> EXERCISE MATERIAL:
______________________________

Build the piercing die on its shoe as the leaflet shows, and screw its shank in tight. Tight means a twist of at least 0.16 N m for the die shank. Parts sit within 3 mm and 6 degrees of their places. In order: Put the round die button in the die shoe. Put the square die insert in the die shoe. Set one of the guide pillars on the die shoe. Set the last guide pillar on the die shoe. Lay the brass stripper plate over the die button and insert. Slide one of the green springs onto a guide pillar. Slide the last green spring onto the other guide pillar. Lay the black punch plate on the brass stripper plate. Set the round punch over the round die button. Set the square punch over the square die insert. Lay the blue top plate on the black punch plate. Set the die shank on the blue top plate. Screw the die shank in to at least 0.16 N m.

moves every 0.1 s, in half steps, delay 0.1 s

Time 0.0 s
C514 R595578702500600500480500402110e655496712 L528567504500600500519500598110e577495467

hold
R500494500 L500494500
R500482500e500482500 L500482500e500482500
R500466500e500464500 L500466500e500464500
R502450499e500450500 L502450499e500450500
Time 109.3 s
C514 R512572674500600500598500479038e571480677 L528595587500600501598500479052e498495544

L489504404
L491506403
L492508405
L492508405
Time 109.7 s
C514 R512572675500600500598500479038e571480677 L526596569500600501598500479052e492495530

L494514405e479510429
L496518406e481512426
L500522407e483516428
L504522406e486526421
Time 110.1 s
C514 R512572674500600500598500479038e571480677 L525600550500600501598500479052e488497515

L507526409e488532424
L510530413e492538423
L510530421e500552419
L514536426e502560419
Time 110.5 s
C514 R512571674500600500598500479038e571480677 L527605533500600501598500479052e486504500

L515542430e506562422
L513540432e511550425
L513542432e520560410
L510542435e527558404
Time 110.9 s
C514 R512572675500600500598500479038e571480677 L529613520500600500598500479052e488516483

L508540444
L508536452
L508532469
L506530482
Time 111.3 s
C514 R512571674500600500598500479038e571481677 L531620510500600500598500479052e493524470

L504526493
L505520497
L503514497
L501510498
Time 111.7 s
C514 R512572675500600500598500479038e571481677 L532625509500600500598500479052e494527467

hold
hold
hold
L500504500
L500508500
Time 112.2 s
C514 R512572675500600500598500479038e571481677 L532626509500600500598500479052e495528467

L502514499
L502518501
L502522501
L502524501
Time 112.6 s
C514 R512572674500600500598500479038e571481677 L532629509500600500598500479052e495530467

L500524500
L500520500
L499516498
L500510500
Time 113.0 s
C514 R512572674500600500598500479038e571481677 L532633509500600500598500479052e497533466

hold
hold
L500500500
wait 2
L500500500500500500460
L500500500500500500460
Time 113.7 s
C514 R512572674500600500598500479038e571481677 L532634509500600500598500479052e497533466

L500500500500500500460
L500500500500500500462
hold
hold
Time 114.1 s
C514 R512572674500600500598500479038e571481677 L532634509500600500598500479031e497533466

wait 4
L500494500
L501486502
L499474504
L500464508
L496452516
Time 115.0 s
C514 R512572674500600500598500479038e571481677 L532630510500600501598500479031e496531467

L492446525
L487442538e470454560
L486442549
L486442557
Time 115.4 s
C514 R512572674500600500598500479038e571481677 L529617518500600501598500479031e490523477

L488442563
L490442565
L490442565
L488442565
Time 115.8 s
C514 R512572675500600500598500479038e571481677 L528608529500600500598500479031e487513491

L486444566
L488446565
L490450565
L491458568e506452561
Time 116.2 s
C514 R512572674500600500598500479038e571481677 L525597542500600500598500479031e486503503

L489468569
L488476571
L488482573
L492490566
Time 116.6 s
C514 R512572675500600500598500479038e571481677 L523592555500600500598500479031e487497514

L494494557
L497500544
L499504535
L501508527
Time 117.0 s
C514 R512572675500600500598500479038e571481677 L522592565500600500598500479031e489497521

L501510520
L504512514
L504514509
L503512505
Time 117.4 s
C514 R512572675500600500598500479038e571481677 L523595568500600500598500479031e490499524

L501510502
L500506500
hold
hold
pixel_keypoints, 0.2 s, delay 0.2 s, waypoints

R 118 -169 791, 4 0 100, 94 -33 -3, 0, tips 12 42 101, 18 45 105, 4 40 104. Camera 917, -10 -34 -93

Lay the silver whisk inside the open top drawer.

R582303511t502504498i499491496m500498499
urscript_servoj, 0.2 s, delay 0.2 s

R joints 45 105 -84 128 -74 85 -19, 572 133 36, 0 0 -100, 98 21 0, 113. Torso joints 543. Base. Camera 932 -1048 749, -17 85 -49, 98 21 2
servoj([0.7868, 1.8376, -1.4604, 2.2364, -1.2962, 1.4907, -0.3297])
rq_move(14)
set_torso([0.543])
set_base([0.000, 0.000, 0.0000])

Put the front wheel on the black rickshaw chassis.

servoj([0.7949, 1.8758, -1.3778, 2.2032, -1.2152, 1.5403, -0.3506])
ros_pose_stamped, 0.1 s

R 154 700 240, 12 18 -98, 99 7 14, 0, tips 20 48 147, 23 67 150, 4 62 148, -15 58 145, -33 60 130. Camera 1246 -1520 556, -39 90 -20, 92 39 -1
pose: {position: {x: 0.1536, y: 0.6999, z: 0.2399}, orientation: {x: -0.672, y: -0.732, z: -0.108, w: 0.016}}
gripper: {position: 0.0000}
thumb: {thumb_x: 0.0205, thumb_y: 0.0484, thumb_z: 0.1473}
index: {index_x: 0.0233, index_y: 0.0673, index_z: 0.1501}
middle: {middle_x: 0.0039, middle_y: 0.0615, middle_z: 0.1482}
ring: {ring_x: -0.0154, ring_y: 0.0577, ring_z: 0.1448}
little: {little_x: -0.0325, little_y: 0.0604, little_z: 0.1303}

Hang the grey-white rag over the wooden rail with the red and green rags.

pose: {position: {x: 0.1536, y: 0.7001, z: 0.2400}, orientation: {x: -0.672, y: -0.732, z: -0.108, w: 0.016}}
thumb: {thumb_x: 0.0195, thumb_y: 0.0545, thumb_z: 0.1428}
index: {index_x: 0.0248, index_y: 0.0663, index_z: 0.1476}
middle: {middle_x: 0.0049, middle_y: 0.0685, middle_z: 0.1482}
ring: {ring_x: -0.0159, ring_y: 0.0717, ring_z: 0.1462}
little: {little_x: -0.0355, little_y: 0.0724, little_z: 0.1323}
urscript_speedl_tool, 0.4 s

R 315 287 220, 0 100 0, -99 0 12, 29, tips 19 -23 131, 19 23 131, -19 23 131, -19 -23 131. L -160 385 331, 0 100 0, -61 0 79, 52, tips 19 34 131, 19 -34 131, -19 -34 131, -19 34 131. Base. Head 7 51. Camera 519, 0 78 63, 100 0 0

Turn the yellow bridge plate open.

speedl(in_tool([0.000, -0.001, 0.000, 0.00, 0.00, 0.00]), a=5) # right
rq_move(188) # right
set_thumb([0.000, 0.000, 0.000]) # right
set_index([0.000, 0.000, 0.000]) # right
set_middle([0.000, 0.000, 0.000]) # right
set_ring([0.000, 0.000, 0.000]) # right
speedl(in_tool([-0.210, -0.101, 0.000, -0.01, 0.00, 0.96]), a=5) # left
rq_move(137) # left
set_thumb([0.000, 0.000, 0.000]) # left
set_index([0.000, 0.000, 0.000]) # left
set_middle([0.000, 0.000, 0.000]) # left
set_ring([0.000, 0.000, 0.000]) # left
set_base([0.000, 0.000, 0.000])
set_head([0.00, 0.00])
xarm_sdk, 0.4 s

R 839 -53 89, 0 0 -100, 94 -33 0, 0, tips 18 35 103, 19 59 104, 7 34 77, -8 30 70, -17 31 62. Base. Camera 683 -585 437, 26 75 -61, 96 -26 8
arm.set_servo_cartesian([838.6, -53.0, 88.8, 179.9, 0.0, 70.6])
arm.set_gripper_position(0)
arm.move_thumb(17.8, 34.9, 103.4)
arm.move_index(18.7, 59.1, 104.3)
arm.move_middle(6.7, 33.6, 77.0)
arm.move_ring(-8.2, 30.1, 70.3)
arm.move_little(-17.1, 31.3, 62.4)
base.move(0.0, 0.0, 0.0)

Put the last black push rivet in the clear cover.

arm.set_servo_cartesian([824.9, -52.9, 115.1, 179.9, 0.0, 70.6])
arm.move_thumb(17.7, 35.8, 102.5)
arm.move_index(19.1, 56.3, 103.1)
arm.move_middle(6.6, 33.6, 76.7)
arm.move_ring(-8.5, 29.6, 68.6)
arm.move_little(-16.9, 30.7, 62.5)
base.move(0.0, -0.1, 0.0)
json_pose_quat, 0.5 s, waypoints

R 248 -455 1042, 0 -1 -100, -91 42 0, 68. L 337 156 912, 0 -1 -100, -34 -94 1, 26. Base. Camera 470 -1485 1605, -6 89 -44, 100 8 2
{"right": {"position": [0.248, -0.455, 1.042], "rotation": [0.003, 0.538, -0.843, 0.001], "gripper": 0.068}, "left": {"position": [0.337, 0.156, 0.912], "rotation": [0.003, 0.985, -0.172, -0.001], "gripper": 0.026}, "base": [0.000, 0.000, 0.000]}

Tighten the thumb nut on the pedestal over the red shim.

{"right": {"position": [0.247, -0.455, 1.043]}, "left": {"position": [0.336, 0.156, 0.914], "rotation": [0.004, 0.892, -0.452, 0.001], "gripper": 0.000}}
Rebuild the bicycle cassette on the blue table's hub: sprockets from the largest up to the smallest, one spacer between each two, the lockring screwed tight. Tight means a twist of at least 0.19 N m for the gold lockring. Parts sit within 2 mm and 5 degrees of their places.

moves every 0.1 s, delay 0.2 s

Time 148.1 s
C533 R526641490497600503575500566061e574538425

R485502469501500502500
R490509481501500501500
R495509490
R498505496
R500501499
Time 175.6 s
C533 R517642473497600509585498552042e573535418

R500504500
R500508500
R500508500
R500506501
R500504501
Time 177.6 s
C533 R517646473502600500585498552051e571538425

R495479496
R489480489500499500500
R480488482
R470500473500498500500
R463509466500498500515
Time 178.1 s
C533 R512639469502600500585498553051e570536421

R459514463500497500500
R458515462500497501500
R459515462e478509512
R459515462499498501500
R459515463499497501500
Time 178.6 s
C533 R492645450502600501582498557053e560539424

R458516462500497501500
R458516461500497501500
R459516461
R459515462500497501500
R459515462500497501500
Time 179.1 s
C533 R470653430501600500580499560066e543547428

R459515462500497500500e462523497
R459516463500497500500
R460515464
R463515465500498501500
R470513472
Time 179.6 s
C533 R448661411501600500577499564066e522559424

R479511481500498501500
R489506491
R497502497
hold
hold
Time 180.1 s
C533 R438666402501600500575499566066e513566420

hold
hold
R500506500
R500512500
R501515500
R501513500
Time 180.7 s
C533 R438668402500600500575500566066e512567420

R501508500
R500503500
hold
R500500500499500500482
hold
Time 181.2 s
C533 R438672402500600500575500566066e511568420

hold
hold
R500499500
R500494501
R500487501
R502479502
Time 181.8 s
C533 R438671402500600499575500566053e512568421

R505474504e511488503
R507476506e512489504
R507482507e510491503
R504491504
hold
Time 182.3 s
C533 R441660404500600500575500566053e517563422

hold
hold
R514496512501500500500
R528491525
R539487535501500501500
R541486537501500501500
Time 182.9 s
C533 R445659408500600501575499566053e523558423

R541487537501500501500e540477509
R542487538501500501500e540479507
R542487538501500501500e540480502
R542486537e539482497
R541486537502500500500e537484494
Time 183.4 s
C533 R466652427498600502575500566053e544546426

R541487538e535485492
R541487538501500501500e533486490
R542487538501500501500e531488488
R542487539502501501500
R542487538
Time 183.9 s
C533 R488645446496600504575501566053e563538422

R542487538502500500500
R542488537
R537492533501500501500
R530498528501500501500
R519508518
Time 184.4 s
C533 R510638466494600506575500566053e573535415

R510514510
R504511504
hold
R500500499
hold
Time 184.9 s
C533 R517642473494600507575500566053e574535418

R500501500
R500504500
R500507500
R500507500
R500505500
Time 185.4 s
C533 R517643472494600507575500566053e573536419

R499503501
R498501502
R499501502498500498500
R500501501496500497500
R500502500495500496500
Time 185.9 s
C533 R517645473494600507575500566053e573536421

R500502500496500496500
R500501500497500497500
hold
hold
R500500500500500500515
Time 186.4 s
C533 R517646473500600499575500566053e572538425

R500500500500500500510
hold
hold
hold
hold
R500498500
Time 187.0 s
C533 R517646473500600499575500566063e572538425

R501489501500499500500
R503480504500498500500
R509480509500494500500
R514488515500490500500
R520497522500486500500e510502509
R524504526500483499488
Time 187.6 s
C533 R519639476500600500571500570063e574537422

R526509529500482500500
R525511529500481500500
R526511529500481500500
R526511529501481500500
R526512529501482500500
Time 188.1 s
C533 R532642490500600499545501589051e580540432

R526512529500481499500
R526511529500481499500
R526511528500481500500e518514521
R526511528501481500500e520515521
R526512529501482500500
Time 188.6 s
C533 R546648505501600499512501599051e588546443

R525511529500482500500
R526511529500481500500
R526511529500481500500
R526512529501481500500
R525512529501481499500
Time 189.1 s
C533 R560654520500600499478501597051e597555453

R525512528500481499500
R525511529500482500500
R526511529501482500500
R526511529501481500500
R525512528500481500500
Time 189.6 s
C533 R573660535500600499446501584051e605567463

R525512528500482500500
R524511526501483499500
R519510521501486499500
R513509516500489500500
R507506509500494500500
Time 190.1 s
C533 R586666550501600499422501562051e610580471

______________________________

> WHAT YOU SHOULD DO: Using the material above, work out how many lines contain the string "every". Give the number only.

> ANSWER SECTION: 2